With data being connected now more than ever and with all the hype around graph databases and neo4j, will we see a potential support for graph databases in future releases of processwire?

Link to comment
Share on other sites

There isn't even support for things like sqlite oder postgree, even though there where requests for it, so I'll doubt others will be adopted in a near future. One has to keep in mind, ProcessWire is developed by Ryan only. He really has to put his work into the meat and by now it really does not make sense for a cms to support an other database than mysql if there isn't the time to support multiple databases.

  • Like 3
Link to comment
Share on other sites

At this point it's a bit like asking to drop php in favor of go. PW is a php/(my)sql framework by nature, and that's what it will continue to be. I would love to see other projects assumidely inspired by pw but built in other systems popping up.

  • Like 4
Link to comment
Share on other sites

At this point it's a bit like asking to drop php in favor of go. PW is a php/(my)sql framework by nature, and that's what it will continue to be. I would love to see other projects assumidely inspired by pw but built in other systems popping up, though.

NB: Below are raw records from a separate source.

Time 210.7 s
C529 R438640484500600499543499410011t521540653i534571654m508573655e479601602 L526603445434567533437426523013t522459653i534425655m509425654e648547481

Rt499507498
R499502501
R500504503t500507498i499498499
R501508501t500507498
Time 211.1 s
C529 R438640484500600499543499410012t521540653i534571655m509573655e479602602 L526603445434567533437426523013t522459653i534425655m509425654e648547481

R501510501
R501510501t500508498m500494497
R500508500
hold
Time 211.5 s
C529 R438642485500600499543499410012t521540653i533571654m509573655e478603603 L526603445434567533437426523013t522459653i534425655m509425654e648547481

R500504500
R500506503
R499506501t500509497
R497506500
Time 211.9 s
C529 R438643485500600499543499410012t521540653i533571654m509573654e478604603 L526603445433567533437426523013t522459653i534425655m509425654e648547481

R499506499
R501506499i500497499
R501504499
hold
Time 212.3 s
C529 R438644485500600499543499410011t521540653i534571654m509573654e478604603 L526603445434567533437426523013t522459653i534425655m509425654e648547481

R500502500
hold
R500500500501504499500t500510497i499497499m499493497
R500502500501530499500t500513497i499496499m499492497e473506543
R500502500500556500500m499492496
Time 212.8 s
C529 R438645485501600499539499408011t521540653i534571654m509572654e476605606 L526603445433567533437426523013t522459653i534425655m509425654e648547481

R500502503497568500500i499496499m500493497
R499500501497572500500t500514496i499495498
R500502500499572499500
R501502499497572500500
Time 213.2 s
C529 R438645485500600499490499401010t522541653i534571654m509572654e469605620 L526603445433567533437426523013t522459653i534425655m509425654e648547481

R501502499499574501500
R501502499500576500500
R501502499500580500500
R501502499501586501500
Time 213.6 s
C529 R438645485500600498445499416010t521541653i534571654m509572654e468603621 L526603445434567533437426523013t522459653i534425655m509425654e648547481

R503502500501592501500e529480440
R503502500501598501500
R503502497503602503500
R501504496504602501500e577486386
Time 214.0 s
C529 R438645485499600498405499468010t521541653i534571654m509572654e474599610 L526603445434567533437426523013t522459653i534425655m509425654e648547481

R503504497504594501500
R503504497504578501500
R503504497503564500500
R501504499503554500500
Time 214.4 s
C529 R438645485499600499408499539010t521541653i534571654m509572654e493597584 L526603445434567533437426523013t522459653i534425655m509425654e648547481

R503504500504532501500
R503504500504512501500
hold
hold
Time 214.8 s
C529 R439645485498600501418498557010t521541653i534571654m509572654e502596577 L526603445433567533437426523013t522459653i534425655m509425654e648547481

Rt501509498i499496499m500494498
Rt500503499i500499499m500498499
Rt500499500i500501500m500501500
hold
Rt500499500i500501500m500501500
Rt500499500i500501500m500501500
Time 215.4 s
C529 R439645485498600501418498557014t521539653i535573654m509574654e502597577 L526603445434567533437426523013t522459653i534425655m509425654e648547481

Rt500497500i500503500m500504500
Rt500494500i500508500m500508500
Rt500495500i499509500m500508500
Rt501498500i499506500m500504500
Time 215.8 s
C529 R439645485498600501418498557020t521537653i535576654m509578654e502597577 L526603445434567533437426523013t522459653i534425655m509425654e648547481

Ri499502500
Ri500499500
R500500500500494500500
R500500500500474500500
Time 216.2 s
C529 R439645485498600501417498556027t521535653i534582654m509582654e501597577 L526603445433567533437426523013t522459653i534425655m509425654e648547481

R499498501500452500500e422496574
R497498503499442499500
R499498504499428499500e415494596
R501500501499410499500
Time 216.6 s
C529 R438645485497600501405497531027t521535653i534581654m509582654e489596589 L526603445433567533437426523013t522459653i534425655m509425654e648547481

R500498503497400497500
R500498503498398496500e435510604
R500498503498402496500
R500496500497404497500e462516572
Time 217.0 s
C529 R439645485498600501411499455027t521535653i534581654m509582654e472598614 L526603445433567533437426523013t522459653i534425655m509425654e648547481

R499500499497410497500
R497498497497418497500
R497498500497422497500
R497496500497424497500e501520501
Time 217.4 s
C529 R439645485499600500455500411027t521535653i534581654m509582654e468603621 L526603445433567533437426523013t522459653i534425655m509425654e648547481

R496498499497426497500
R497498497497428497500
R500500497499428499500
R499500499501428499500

I think the Analogy is wrong, Go is a concurrent language which is nothing compared to PHP, however I don't see the need for SQLite but that's my opinion, so prob a database wrapper to allow others write their own drivers or their various databases. something in the line of PDO

Link to comment
Share on other sites

At this point it's a bit like asking to drop php in favor of go.

That's an interesting analogy, although it's not quite the same. Graph databases can co-exist with mysql (a lot of people are using it that way), so its only an extension (maybe a core module) rather than a complete re-work.

I'm not sure if anyone has seen neo4j's model. It's exactly like processwire! (http://neo4j.com/developer/guide-importing-data-and-etl/)

Check out the part where it talks about the Graph Model. It says:

  • A row is a node
  • A table name is a label name

Now this sounds familiar, doesn't it? In processwire's model:

  • A row is a Page
  • A table name is a field name

Whoa! Looks like Ryan built a graph model in a relational database - absolutely brilliant!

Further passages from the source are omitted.